Forester Fullscreen Under the banner of the victorious (1948)

Pause

Get outside," said the doctor testily.

"I will go and speak to the Colonel," said Hornblower.

He brushed past the sergeant who tried too late to intercept him, into the main corridor of the inn, and out into the courtyard where stood the coach.

The horses were being harnessed up, and a group of gendarmes were saddling their mounts on the farther side.

Chance dictated that Colonel Caillard should be crossing the courtyard, too, in his blue and red uniform and his gleaming high boots, the star of the Legion of Honour dancing on his breast.

"Sir," said Hornblower.

"What is it now?" demanded Caillard.

"Lieutenant Bush must not be moved.

He is very badly wounded and a crisis approaches."

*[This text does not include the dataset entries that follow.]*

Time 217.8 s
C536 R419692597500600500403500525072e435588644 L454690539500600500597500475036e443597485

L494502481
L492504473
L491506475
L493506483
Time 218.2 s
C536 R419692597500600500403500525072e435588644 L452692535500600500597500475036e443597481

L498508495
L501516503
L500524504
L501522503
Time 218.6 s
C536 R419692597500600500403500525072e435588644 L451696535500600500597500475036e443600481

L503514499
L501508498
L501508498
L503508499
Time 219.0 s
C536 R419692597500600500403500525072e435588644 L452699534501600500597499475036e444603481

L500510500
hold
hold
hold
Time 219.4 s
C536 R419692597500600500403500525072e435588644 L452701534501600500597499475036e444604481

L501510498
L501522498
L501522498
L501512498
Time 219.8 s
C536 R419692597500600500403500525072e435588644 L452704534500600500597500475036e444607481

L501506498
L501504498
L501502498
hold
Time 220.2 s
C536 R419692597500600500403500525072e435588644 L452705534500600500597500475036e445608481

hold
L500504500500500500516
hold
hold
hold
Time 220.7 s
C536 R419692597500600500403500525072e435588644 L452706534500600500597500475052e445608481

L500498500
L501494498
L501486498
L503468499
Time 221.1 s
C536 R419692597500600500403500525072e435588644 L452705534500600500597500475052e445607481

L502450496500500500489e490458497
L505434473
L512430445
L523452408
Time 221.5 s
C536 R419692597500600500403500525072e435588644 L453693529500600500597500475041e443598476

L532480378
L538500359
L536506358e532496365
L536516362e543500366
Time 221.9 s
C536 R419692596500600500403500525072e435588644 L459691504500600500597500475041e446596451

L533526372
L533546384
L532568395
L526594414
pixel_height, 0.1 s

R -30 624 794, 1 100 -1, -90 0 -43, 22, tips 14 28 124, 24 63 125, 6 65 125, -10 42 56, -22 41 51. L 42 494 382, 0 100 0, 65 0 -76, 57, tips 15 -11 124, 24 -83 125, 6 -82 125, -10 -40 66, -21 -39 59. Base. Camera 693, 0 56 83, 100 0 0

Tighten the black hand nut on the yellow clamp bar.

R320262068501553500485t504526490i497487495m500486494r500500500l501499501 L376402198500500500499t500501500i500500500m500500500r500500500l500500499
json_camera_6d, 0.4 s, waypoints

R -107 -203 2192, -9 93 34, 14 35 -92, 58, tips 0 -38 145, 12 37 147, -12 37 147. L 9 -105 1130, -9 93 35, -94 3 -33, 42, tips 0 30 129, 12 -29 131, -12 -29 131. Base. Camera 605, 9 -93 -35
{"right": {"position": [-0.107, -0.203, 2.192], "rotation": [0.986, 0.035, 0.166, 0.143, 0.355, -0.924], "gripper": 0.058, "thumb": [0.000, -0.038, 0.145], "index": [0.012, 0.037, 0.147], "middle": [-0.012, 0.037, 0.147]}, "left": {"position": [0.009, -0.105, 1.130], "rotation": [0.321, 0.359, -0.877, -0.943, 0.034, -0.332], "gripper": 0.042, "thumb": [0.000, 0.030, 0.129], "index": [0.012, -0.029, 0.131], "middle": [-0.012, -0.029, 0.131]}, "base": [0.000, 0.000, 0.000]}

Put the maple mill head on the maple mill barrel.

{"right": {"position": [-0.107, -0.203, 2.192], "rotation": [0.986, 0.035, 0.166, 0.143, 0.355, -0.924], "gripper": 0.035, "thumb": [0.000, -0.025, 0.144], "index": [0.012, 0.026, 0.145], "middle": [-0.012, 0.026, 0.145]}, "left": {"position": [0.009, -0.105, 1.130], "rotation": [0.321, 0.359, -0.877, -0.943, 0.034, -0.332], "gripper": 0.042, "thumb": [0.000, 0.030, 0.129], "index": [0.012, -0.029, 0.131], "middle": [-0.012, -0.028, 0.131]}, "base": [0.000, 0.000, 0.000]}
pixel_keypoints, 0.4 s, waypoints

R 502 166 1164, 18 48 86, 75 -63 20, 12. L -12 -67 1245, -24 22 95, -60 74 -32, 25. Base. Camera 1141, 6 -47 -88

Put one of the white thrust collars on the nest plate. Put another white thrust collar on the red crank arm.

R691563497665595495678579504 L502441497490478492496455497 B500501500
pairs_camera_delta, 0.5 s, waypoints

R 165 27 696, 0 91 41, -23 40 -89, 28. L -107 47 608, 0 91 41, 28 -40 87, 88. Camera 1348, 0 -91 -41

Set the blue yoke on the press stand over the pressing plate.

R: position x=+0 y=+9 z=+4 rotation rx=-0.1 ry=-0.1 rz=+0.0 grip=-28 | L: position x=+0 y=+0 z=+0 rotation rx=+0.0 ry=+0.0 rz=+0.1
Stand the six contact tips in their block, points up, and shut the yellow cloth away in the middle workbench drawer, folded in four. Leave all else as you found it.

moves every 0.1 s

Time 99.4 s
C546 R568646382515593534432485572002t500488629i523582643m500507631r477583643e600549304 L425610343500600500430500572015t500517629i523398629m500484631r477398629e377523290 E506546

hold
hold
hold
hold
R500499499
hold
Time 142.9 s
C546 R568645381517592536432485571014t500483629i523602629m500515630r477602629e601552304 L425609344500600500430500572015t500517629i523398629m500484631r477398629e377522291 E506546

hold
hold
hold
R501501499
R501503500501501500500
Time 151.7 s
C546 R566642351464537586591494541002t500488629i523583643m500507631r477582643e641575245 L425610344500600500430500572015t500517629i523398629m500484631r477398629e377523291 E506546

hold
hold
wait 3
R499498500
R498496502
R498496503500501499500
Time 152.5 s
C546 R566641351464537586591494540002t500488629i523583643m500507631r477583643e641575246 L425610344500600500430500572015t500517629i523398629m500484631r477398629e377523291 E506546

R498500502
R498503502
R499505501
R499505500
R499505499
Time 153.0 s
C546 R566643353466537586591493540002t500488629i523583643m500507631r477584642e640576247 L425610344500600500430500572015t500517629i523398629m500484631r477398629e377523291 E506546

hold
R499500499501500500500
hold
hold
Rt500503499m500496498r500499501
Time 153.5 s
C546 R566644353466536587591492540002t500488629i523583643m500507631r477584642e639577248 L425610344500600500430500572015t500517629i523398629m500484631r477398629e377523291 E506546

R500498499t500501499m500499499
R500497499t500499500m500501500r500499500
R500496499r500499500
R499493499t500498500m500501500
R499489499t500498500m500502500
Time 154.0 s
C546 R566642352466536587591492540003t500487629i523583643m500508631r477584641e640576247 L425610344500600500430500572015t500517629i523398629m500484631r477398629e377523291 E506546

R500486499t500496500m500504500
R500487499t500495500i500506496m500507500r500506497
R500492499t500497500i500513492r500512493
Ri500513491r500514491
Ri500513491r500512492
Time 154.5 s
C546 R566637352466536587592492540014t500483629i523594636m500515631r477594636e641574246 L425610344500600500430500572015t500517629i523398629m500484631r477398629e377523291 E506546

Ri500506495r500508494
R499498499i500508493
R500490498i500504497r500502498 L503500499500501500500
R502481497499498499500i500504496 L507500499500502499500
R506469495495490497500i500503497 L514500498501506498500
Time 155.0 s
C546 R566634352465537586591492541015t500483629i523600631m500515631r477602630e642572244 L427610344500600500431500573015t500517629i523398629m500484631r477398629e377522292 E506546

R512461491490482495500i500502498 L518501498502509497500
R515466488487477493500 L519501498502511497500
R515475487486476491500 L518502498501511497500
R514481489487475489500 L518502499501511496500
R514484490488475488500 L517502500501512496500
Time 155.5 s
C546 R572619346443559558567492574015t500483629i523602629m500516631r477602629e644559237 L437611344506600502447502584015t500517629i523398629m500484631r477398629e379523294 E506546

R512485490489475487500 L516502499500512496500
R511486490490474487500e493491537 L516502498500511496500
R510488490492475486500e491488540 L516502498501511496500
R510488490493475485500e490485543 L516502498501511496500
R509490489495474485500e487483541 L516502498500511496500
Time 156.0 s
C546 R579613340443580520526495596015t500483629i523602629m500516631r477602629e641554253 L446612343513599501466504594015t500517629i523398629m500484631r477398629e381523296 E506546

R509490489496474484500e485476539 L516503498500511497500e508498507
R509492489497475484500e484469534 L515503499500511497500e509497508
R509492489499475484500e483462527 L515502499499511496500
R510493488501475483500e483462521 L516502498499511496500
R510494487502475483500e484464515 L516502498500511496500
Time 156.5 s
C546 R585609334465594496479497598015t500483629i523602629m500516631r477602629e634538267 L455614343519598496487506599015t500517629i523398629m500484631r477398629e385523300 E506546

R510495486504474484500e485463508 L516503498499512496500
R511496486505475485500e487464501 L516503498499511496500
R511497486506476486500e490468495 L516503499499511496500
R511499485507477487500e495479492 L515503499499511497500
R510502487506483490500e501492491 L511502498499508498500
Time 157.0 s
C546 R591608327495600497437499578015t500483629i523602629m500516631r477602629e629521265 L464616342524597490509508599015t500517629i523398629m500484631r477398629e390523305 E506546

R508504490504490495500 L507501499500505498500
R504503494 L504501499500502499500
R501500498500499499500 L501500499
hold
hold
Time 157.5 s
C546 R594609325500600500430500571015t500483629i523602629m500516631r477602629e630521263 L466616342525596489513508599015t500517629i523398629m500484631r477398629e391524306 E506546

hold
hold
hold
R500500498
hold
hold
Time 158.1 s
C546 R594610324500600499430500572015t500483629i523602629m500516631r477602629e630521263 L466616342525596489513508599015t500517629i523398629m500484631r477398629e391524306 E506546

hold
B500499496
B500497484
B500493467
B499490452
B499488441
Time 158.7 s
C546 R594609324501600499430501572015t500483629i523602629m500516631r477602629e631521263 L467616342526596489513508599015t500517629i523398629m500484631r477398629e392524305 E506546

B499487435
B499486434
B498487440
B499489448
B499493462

The broken French came tumbling disjointedly from Hornblower's lips.

"I can do nothing in contravention of my orders," said Caillard.

His eyes were cold and his mouth hard.

"You were not ordered to kill him," protested Hornblower.

"I was ordered to bring you and him to Paris with the utmost dispatch.

We shall start in five minutes."

"But, sir — Cannot you wait even to-day?"

"Even as a pirate you must be aware of the impossibility of disobeying orders," said Caillard.

"I protest against those orders in the name of humanity."

That was a melodramatic speech, but it was a melodramatic moment, and in his ignorance of French Hornblower could not pick and choose his words.

A sympathetic murmur in his ear attracted his notice, and, looking round, he saw the two aproned maids and a fat woman and the innkeeper all listening to the conversation with obvious disapproval of Caillard's point of view.

They shut themselves away behind the kitchen door as Caillard turned a terrible eye upon them, but they had granted Hornblower a first momentary insight into the personal unpopularity which Imperial harshness was causing to develop in France.

"Sergeant," said Caillard abruptly. "Put the prisoners into the coach."

There was no hope of resistance.

The gendarmes carried Bush's stretcher into the courtyard and perched it up on the seats, with Brown and Hornblower running round it to protect it from unnecessary jerks.

The surgeon was scribbling notes hurriedly at the foot of the sheaf of notes regarding Bush's case which Hornblower had brought from Rosas.

One of the maids came clattering across the courtyard with a steaming tray which she passed in to Hornblower through the open window.

There was a platter of bread and three bowls of a black liquid which Hornblower was later to come to recognize as coffee — what blockaded France had come to call coffee.

It was no pleasanter than the infusion of burnt crusts which Hornblower had sometimes drunk on shipboard during a long cruise without the opportunity of renewing cabin stores, but it was warm and stimulating at that time in the morning.

"We have no sugar, sir," said the maid apologetically.

"It doesn't matter," answered Hornblower, sipping thirstily.

"It is a pity the poor wounded officer has to travel," she went on.

"These wars are terrible."

She had a snub nose and a wide mouth and big black eyes — no one could call her attractive, but the sympathy in her voice was grateful to a man who was a prisoner.

Brown was propping up Bush's shoulders and holding a bowl to his lips.

He took two or three sips and turned his head away.

The coach rocked as two men scrambled up on to the box.

"Stand away, there!" roared the sergeant.

The coach lurched and rolled and wheeled round out of the gates, the horses' hoofs clattering loud on the cobbles, and the last Hornblower saw of the maid was the slight look of consternation on her face as she realized that she had lost the breakfast tray for good.

The road was bad, judging by the way the coach lurched; Hornblower heard a sharp intake of breath from Bush at one jerk.

He remembered what the swollen and inflamed stump of Bush's leg looked like; every jar must be causing him agony.

He moved up the seat to the stretcher and caught Bush's hand.

"Don't you worry yourself, sir," said Bush. "I'm all right."

Even while he spoke Hornblower felt him grip tighter as another jolt caught him unexpectedly.

"I'm sorry, Bush," was all he could say; it was hard for the captain to speak at length to the lieutenant on such personal matters as his regret and unhappiness.

"We can't help it, sir," said Bush, forcing his peaked features into a smile.

That was the main trouble, their complete helplessness.

Hornblower realized that there was nothing he could say, nothing he could do.

The leather-scented stuffiness of the coach was already oppressing him, and he realized with horror that they would have to endure this jolting prison of theirs for another twenty days, perhaps, before they should reach Paris.

He was restless and fidgety at the thought of it, and perhaps his restlessness communicated itself by contact to Bush, who gently withdrew his hand and turned his head to one side, leaving his captain free to fidget within the narrow confines of the coach.

Still there were glimpses of the sea to be caught on one side, and of the Pyrenees on the other.